Posted by Diane Banegas, USDA Forest Service in Forestry Research and Science
Aug 09, 2019
Scientist J. Ryan Bellmore
Scientists like J. Ryan Bellmore, pictured, and land managers use the Aquatic Trophic Productivity model to predict potential fish and food web responses to common management actions. Photo courtesy Colden V. Baxter, Idaho State University.

How do river ecosystems support fish? How do environmental changes influence the system’s capacity to support fish? And how might different restoration strategies influence fish? These are questions J. Ryan Bellmore, a research fish biologist who works in Juneau, Alaska, for the USDA Forest Service’s Pacific Northwest Research Station, and his partners set out to answer.

River restoration is typically aimed at recovering or conserving one or two target species like salmon or trout. It also influences all the other river species and the larger food web—the natural interconnection of many food chains made up of animals and plants that connect in many ways.
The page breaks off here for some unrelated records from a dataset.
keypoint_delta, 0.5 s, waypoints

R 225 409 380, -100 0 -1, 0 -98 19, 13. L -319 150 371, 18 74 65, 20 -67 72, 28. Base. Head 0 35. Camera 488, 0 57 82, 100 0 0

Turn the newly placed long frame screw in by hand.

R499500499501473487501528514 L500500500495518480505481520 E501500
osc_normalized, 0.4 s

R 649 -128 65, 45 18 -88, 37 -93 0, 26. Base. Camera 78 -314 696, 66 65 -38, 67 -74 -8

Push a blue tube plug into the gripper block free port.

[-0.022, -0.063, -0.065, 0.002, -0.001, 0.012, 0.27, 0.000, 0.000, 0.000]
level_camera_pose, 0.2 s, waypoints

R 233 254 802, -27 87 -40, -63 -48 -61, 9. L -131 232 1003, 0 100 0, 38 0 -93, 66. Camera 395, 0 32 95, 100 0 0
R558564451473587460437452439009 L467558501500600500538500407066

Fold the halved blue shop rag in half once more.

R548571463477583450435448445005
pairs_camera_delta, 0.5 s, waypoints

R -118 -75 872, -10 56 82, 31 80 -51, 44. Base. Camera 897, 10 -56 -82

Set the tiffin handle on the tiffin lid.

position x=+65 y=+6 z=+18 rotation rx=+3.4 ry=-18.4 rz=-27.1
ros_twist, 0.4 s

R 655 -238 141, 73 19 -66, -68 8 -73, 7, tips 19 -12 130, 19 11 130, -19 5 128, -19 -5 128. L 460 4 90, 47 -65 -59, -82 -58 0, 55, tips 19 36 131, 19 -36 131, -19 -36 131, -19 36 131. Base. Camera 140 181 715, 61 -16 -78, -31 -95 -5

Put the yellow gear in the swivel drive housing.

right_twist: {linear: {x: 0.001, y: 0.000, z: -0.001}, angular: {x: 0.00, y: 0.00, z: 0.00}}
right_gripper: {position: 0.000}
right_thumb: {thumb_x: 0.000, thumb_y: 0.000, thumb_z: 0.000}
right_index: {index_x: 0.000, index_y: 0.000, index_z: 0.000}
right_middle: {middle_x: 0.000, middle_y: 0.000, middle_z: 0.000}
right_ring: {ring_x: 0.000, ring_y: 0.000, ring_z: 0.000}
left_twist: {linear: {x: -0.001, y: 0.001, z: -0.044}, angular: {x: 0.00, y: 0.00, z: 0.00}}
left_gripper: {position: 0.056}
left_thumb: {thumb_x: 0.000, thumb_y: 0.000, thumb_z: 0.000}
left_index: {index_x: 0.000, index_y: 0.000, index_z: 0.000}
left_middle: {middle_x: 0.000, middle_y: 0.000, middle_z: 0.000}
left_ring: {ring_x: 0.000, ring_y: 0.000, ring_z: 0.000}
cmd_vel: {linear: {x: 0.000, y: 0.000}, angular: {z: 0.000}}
“To successfully conserve and restore one species, we need to know how the larger food web responds to our efforts,” said Bellmore. Bellmore and his partners recently published a report describing a model that can help address specific river research and management questions.

Salmon species
Efforts to conserve or recover one target species, such as salmon, influence all the other species in the river and the larger food web to which they belong. Photo courtesy Ron Niebrugge/wildnatureimages.com.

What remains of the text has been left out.